Maximem Synap's Agent Memory Connected To Semantic Kernel

Semantic Kernel is Microsoft's agent orchestration framework for .NET and Python. First-class function calling. Planners that compose skills into goals. Chat history wired into the agent runtime. If you are building agents inside the Microsoft ecosystem, Semantic Kernel is where you start.

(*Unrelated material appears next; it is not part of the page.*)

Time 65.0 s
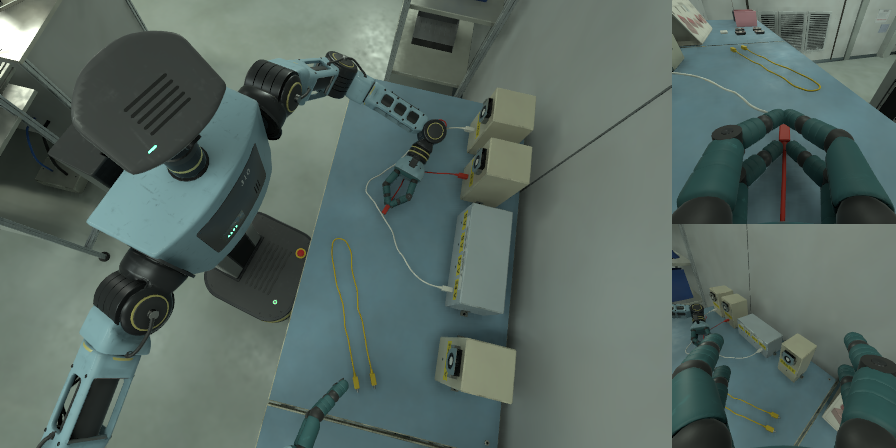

Today, Maximem Synap extends Semantic Kernel with persistent per-user memory. Native ChatHistory accumulates messages within a single process. Synap makes that history survive restarts, resolve entities across sessions, and retrieve relevant context without manual wiring.

Where Semantic Kernel Excels

Semantic Kernel gives .NET and Python developers a framework that feels native to the Microsoft stack. Type-safe kernel functions. Pluggable AI connectors for Azure OpenAI, OpenAI, and Hugging Face. A planner that decomposes goals into kernel function calls. If your agent needs to call Azure Functions, invoke Microsoft Graph, or compose skills into workflows, the framework handles the orchestration well.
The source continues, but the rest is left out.